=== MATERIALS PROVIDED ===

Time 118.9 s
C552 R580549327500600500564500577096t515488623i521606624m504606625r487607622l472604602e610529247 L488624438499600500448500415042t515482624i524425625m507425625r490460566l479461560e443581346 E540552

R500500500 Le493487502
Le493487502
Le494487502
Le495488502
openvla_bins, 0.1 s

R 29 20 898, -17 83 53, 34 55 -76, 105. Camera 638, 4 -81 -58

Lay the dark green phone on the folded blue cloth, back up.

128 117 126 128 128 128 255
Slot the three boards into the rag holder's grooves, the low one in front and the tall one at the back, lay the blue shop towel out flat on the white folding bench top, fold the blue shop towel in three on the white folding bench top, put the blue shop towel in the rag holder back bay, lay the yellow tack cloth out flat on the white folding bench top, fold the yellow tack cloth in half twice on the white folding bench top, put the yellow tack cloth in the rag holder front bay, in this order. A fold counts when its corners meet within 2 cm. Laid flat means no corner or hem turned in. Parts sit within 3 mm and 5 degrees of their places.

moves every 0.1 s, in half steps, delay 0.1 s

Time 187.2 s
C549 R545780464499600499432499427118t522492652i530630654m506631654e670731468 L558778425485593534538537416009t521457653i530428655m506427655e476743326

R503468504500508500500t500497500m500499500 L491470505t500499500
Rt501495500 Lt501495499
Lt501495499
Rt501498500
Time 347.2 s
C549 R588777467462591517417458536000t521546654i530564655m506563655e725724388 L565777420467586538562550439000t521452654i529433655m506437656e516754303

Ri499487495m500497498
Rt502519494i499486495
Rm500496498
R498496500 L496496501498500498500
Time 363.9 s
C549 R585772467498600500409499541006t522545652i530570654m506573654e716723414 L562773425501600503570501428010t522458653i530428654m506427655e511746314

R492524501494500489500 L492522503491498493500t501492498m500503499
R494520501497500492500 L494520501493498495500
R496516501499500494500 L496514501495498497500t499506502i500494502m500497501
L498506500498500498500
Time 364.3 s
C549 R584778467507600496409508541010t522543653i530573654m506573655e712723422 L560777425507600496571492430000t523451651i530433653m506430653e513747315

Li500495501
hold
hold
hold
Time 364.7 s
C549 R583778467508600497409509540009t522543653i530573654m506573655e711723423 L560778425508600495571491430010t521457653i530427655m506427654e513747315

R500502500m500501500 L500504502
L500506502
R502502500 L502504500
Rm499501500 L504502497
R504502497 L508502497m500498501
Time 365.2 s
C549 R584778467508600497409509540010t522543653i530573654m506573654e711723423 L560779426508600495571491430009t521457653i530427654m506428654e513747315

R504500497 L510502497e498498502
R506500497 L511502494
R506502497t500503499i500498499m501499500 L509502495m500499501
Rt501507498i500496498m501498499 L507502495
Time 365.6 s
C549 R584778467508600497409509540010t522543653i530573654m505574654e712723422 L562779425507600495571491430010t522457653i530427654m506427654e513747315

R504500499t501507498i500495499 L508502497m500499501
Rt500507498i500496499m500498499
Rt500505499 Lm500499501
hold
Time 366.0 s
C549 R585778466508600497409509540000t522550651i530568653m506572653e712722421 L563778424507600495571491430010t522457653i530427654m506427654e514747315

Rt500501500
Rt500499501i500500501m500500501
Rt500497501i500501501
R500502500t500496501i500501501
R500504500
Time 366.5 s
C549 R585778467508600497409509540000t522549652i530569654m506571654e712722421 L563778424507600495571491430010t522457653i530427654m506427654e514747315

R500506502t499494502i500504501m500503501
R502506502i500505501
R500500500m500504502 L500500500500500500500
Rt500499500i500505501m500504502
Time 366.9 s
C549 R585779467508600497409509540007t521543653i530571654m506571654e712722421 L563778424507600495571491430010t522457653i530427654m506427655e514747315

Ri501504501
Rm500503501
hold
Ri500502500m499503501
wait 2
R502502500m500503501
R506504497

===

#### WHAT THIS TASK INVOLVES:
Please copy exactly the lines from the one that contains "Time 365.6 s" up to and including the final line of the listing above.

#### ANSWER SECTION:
Time 365.6 s
C549 R584778467508600497409509540010t522543653i530573654m505574654e712723422 L562779425507600495571491430010t522457653i530427654m506427654e513747315

R504500499t501507498i500495499 L508502497m500499501
Rt500507498i500496499m500498499
Rt500505499 Lm500499501
hold
Time 366.0 s
C549 R585778466508600497409509540000t522550651i530568653m506572653e712722421 L563778424507600495571491430010t522457653i530427654m506427654e514747315

Rt500501500
Rt500499501i500500501m500500501
Rt500497501i500501501
R500502500t500496501i500501501
R500504500
Time 366.5 s
C549 R585778467508600497409509540000t522549652i530569654m506571654e712722421 L563778424507600495571491430010t522457653i530427654m506427654e514747315

R500506502t499494502i500504501m500503501
R502506502i500505501
R500500500m500504502 L500500500500500500500
Rt500499500i500505501m500504502
Time 366.9 s
C549 R585779467508600497409509540007t521543653i530571654m506571654e712722421 L563778424507600495571491430010t522457653i530427654m506427655e514747315

Ri501504501
Rm500503501
hold
Ri500502500m499503501
wait 2
R502502500m500503501
R506504497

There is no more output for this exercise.